Down memory lane Virginia Berridge, a member of the former Convocation and daughter of the late James Stewart Cook, tells us about her father's and her links to the University of London. Your father James Stewart Cook had a long association with the University of London federation, from his student days at Imperial College and LSE, to his involvement with the University of London Union. Can you tell us a little more about his connection to the University and the legacy he left? My father was brought up by his mother in a single parent family as his father, one of the first Conservative political agents, died of TB when he was very young (aged two or three), in the 1900’s. He made his way to university via scholarships and took a degree in chemistry at Imperial College, with later study at LSE. He was involved in student politics and was president of the University of London Union.
James Stewart Cook
He was elected to the Standing Committee of Convocation in 1940 and became a Convocation Senator in 1944. He was also the author of the pamphlet Convocation - A Study in Academic Democracy. Convocation was a full part of the governance of the University and its elected Senators sat on the University Senate, which was the governing body of the University of London. Of course academic governance has changed in the 21st century beyond recognition to a more managerial model. I would guess few, if any, universities now allow their graduates a governance role of this sort! At the time when my father was a Convocation Senator, some of the leading universities had their own Members of Parliament. So if you were an Oxford, Cambridge or London graduate, you had two votes, one of which was for your university MP. The MP for the University of London, Sir Ernest Graham Little, was supported by a graduates’ association as an independent. A number of London graduates formed the University of London Society, arguing that the graduates’ association was simply a front for getting Graham Little re-elected. They wanted more active involvement for graduates in the University. The new Society was supported by Mary Stocks, the Principal of Westfield College, who nearly unseated Graham Little in the 1945 general election. The Society was a non-political body which continued up to the abolition of Convocation in 2003. Graham Little continued as MP until the abolition of the University franchise in 1950.

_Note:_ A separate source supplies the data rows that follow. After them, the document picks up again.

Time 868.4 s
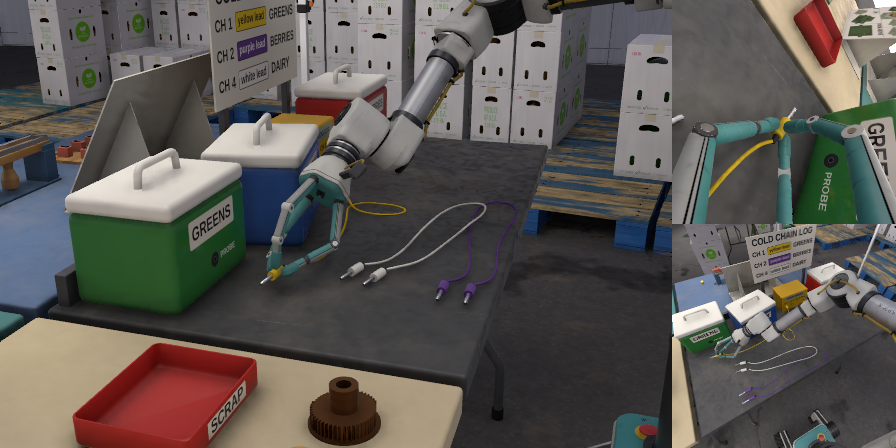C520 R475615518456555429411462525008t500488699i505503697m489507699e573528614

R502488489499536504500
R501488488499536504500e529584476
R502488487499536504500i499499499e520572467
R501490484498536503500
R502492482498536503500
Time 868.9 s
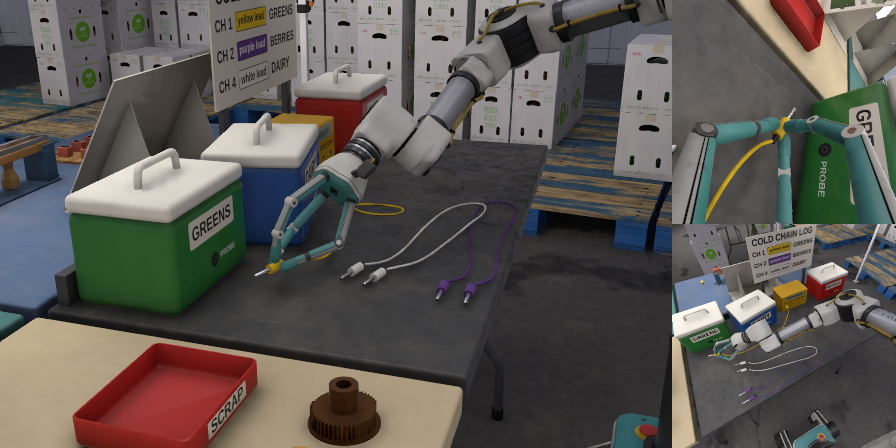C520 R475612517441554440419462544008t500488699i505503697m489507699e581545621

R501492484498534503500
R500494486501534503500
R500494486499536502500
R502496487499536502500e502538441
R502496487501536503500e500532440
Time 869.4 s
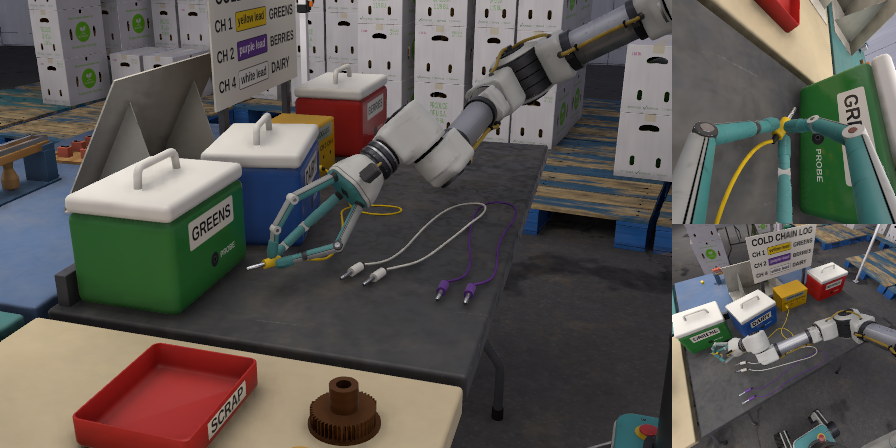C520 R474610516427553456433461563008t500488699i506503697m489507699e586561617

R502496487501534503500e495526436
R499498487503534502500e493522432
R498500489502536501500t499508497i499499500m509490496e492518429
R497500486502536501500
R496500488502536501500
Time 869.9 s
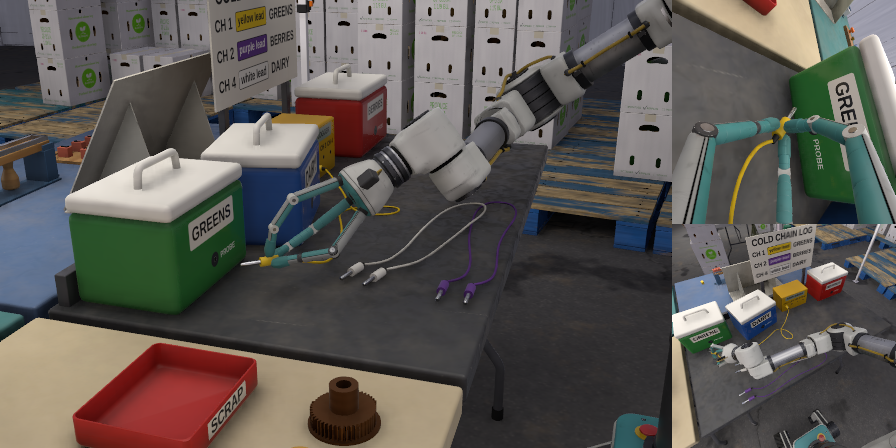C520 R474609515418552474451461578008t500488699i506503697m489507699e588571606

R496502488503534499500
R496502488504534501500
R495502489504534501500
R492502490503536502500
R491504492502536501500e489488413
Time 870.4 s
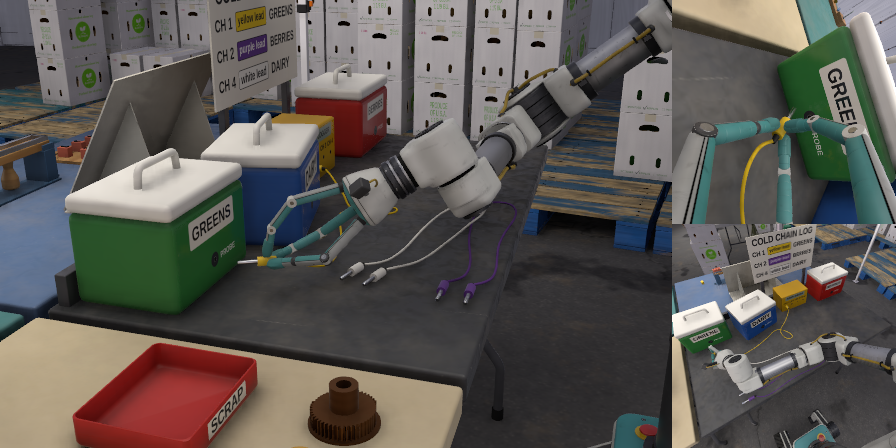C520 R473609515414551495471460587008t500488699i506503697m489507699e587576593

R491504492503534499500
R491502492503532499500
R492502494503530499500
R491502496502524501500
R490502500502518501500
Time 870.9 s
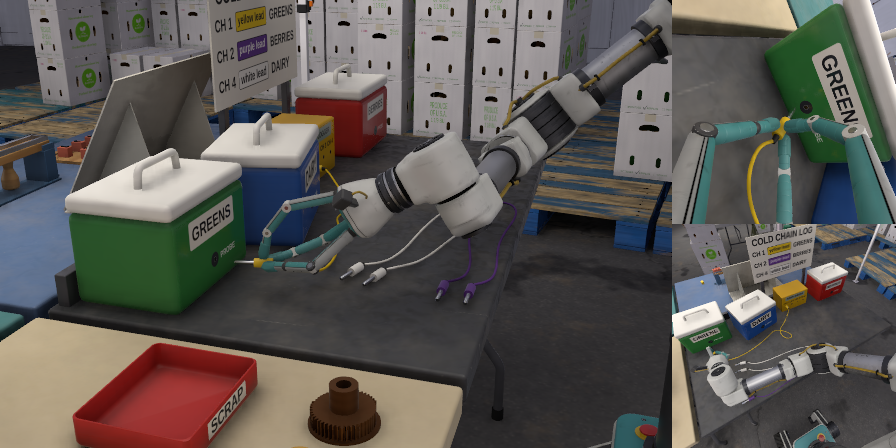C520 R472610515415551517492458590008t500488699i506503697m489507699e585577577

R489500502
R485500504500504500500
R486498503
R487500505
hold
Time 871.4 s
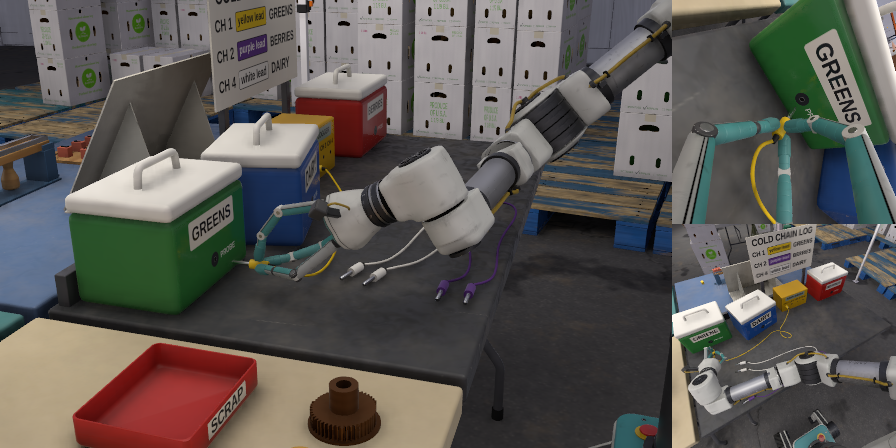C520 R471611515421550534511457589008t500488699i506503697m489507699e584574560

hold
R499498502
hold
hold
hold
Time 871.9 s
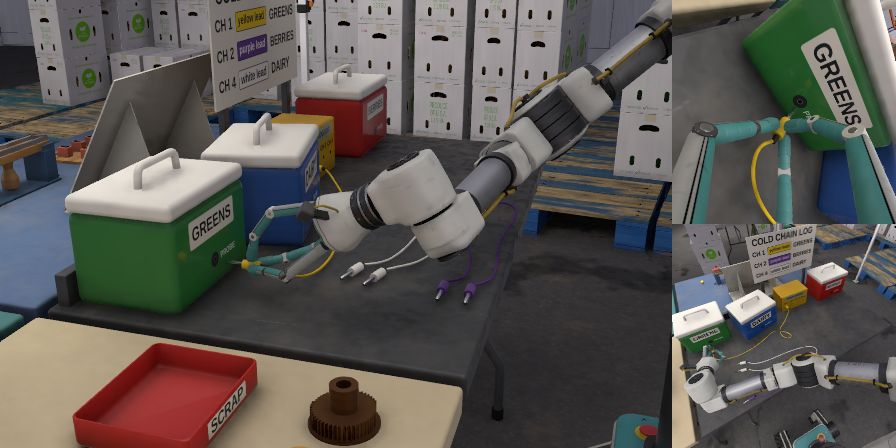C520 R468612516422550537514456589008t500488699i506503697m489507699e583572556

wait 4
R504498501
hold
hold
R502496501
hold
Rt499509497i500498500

James Stewart Cook (pictured third from left) with fellow students
Your father had a varied and inspiring career. What were some of the roles he undertook in his professional life? He worked as an industrial chemist over a wide field: in sugar beet factories in Ipswich, Kings Lynn and Peterborough, as an analyst in the Post Office engineering department and as a chemical engineer in a radio valve factory. He was associated with the British Standards Institution and the Festival of Britain. He was at one stage the organising secretary of the British Association of Chemists and undertook teaching and lecturing also.